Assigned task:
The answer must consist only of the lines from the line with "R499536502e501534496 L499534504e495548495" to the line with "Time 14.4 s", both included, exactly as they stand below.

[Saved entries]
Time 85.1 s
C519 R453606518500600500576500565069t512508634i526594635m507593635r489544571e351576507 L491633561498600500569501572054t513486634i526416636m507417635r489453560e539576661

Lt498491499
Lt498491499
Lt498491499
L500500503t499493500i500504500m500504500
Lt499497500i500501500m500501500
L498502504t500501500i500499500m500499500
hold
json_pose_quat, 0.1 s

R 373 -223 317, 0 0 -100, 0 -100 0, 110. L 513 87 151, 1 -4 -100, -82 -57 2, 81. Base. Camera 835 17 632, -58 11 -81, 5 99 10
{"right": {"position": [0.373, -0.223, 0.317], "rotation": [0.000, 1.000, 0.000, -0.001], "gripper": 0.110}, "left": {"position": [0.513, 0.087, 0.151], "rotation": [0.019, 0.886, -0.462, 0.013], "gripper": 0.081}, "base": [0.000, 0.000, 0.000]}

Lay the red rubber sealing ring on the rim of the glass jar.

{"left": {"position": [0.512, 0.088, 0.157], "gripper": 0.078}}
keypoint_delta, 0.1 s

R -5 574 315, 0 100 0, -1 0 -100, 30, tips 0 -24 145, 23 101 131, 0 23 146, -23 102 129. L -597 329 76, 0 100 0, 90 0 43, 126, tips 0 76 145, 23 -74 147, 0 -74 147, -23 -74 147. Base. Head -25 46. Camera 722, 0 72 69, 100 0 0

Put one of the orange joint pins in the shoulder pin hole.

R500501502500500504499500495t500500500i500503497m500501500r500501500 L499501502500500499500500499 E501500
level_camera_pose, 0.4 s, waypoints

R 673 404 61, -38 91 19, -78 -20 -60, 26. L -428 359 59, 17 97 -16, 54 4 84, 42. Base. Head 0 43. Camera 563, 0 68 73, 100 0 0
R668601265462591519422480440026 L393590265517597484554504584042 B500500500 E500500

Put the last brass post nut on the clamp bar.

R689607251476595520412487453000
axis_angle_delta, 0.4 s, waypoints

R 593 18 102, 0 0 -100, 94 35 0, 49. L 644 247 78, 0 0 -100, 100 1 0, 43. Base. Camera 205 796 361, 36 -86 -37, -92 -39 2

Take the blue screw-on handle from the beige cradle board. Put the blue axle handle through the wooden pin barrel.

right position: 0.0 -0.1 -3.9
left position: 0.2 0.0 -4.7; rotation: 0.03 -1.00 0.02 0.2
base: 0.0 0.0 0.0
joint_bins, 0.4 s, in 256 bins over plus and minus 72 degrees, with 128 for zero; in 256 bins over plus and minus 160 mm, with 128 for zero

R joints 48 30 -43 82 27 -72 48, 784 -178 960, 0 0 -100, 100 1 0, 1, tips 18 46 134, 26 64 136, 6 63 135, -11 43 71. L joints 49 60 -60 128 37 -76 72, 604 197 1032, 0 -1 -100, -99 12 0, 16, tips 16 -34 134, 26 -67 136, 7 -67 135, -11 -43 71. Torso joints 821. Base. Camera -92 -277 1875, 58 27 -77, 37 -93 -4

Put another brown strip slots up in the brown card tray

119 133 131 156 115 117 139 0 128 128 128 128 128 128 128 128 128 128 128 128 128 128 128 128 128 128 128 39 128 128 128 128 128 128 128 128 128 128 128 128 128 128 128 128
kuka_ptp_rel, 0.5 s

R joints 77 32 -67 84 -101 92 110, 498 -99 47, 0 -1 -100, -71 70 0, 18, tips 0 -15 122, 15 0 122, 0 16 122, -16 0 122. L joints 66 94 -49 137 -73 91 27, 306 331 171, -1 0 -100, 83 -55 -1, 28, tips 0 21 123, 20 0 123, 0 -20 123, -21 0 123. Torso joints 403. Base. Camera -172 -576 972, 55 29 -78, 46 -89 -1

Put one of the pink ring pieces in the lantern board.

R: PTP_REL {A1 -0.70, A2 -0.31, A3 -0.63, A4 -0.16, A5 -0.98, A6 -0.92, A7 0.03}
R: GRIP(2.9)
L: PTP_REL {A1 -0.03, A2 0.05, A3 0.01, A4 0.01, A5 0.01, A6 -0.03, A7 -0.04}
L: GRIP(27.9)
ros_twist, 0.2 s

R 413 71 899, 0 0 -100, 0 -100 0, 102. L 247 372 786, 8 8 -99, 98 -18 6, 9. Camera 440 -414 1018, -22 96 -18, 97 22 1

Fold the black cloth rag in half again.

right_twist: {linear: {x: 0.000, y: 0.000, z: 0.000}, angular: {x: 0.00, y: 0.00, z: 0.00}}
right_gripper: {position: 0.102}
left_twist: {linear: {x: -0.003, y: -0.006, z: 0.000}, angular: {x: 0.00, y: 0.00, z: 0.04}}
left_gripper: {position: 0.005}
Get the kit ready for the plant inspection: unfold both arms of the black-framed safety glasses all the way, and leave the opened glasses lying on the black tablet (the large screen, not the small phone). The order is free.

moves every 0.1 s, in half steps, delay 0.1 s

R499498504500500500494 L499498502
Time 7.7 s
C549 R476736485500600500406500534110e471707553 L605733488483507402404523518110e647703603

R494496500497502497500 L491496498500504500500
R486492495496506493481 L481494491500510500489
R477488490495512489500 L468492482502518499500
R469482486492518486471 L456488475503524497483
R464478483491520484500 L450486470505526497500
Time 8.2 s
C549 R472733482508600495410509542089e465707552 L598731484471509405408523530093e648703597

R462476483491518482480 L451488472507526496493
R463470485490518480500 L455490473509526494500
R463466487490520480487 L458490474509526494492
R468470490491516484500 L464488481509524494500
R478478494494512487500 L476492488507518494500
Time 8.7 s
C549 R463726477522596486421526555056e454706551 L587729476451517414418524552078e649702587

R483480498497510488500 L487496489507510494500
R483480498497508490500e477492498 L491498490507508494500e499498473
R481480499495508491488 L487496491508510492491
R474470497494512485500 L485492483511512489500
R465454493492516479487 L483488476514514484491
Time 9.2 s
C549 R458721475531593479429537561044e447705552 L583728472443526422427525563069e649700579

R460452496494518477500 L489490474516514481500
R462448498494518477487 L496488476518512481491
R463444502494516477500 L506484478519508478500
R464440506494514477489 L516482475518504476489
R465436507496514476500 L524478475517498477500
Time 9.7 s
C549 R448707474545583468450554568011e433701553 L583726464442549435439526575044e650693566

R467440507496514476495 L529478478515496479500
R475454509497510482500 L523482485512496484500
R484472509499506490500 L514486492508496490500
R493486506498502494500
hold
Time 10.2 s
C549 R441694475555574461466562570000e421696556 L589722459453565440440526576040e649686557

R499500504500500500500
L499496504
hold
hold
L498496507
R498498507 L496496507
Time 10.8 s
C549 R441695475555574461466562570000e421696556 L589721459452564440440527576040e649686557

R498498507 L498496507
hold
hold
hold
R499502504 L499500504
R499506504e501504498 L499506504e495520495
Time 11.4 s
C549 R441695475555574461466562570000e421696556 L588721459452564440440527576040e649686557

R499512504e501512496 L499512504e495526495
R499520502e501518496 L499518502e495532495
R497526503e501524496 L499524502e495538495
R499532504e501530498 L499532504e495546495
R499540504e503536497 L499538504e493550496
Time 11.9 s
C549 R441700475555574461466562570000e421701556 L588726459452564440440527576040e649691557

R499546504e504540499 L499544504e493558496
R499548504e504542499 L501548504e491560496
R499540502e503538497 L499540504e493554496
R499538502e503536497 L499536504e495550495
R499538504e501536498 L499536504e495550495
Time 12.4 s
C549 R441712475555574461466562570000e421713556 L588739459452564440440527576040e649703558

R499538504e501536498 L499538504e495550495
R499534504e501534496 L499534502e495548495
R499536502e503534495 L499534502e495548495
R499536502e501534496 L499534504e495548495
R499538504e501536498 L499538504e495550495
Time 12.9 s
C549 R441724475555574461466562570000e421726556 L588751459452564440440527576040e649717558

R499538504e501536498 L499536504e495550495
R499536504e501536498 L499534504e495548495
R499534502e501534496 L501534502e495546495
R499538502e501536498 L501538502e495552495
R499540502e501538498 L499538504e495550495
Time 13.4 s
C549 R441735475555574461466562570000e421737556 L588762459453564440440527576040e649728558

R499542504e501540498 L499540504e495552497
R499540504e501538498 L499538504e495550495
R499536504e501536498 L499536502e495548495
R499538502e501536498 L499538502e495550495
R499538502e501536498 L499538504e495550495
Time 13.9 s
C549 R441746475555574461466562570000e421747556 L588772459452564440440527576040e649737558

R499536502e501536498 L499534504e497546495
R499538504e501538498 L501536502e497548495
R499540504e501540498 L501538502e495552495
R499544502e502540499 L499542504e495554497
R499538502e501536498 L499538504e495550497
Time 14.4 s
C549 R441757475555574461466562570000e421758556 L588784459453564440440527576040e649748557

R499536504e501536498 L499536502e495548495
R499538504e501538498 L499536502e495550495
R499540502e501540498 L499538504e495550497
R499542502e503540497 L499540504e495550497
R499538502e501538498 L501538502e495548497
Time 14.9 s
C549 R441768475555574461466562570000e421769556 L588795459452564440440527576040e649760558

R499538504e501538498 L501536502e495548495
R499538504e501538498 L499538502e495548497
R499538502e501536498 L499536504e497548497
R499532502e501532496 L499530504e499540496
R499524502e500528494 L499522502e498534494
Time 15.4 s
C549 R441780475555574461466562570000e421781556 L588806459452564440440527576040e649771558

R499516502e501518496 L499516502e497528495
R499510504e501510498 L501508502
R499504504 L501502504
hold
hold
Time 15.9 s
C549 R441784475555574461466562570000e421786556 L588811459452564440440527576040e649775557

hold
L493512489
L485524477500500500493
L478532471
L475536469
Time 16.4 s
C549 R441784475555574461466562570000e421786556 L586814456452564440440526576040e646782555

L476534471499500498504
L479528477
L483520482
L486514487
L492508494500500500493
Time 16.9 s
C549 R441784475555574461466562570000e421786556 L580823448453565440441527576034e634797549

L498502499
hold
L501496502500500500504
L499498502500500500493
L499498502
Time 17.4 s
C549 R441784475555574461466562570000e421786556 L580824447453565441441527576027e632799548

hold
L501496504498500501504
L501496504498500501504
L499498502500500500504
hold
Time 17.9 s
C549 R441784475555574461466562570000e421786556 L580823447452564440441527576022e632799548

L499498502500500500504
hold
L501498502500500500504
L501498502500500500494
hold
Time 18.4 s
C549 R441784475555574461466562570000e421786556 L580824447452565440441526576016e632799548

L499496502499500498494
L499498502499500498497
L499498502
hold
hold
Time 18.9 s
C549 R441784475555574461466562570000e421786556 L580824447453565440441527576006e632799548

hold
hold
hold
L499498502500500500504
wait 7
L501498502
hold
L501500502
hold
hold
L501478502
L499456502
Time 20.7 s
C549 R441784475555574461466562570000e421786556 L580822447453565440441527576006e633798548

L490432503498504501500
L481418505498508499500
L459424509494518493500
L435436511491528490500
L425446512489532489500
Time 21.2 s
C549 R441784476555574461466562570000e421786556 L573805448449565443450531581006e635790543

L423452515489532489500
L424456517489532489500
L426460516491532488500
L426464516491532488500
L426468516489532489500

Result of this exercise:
R499536502e501534496 L499534504e495548495
R499538504e501536498 L499538504e495550495
Time 12.9 s
C549 R441724475555574461466562570000e421726556 L588751459452564440440527576040e649717558

R499538504e501536498 L499536504e495550495
R499536504e501536498 L499534504e495548495
R499534502e501534496 L501534502e495546495
R499538502e501536498 L501538502e495552495
R499540502e501538498 L499538504e495550495
Time 13.4 s
C549 R441735475555574461466562570000e421737556 L588762459453564440440527576040e649728558

R499542504e501540498 L499540504e495552497
R499540504e501538498 L499538504e495550495
R499536504e501536498 L499536502e495548495
R499538502e501536498 L499538502e495550495
R499538502e501536498 L499538504e495550495
Time 13.9 s
C549 R441746475555574461466562570000e421747556 L588772459452564440440527576040e649737558

R499536502e501536498 L499534504e497546495
R499538504e501538498 L501536502e497548495
R499540504e501540498 L501538502e495552495
R499544502e502540499 L499542504e495554497
R499538502e501536498 L499538504e495550497
Time 14.4 s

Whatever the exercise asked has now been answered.